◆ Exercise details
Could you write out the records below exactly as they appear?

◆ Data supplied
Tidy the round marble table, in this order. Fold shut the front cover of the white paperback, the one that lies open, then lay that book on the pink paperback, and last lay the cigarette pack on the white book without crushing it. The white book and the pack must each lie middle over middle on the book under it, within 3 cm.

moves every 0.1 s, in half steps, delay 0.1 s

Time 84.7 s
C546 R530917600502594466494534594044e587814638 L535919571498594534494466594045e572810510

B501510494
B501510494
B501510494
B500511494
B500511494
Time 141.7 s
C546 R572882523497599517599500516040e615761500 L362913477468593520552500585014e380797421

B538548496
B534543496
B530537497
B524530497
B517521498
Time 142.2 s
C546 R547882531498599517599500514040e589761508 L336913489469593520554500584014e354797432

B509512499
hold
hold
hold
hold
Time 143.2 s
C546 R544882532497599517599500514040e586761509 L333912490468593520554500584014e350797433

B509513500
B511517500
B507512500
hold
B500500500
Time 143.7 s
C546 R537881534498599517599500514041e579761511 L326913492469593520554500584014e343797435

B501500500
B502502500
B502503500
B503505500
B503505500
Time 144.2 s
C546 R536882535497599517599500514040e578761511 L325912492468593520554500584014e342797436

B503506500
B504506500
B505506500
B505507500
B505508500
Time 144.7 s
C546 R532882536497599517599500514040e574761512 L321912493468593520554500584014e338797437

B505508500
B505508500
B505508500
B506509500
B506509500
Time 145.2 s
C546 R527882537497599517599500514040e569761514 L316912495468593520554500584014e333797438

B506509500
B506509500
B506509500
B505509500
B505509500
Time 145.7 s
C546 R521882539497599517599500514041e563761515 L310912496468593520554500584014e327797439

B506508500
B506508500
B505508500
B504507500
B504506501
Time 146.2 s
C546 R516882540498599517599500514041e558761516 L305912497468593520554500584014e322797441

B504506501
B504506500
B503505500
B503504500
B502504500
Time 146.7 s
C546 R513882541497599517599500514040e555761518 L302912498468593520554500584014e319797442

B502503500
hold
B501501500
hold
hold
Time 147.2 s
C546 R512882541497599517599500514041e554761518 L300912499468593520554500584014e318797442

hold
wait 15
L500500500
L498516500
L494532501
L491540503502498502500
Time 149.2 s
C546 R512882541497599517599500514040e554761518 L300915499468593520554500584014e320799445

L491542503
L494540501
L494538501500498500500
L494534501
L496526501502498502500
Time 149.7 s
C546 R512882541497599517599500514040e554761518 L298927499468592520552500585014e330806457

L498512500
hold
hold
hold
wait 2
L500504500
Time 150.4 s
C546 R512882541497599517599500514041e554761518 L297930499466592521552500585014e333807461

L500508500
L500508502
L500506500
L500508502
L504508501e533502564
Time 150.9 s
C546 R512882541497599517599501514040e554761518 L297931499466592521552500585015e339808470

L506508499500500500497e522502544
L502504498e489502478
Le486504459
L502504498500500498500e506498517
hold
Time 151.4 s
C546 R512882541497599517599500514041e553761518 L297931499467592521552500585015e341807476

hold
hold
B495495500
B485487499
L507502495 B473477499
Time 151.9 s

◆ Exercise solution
Tidy the round marble table, in this order. Fold shut the front cover of the white paperback, the one that lies open, then lay that book on the pink paperback, and last lay the cigarette pack on the white book without crushing it. The white book and the pack must each lie middle over middle on the book under it, within 3 cm.

moves every 0.1 s, in half steps, delay 0.1 s

Time 84.7 s
C546 R530917600502594466494534594044e587814638 L535919571498594534494466594045e572810510

B501510494
B501510494
B501510494
B500511494
B500511494
Time 141.7 s
C546 R572882523497599517599500516040e615761500 L362913477468593520552500585014e380797421

B538548496
B534543496
B530537497
B524530497
B517521498
Time 142.2 s
C546 R547882531498599517599500514040e589761508 L336913489469593520554500584014e354797432

B509512499
hold
hold
hold
hold
Time 143.2 s
C546 R544882532497599517599500514040e586761509 L333912490468593520554500584014e350797433

B509513500
B511517500
B507512500
hold
B500500500
Time 143.7 s
C546 R537881534498599517599500514041e579761511 L326913492469593520554500584014e343797435

B501500500
B502502500
B502503500
B503505500
B503505500
Time 144.2 s
C546 R536882535497599517599500514040e578761511 L325912492468593520554500584014e342797436

B503506500
B504506500
B505506500
B505507500
B505508500
Time 144.7 s
C546 R532882536497599517599500514040e574761512 L321912493468593520554500584014e338797437

B505508500
B505508500
B505508500
B506509500
B506509500
Time 145.2 s
C546 R527882537497599517599500514040e569761514 L316912495468593520554500584014e333797438

B506509500
B506509500
B506509500
B505509500
B505509500
Time 145.7 s
C546 R521882539497599517599500514041e563761515 L310912496468593520554500584014e327797439

B506508500
B506508500
B505508500
B504507500
B504506501
Time 146.2 s
C546 R516882540498599517599500514041e558761516 L305912497468593520554500584014e322797441

B504506501
B504506500
B503505500
B503504500
B502504500
Time 146.7 s
C546 R513882541497599517599500514040e555761518 L302912498468593520554500584014e319797442

B502503500
hold
B501501500
hold
hold
Time 147.2 s
C546 R512882541497599517599500514041e554761518 L300912499468593520554500584014e318797442

hold
wait 15
L500500500
L498516500
L494532501
L491540503502498502500
Time 149.2 s
C546 R512882541497599517599500514040e554761518 L300915499468593520554500584014e320799445

L491542503
L494540501
L494538501500498500500
L494534501
L496526501502498502500
Time 149.7 s
C546 R512882541497599517599500514040e554761518 L298927499468592520552500585014e330806457

L498512500
hold
hold
hold
wait 2
L500504500
Time 150.4 s
C546 R512882541497599517599500514041e554761518 L297930499466592521552500585014e333807461

L500508500
L500508502
L500506500
L500508502
L504508501e533502564
Time 150.9 s
C546 R512882541497599517599501514040e554761518 L297931499466592521552500585015e339808470

L506508499500500500497e522502544
L502504498e489502478
Le486504459
L502504498500500498500e506498517
hold
Time 151.4 s
C546 R512882541497599517599500514041e553761518 L297931499467592521552500585015e341807476

hold
hold
B495495500
B485487499
L507502495 B473477499
Time 151.9 s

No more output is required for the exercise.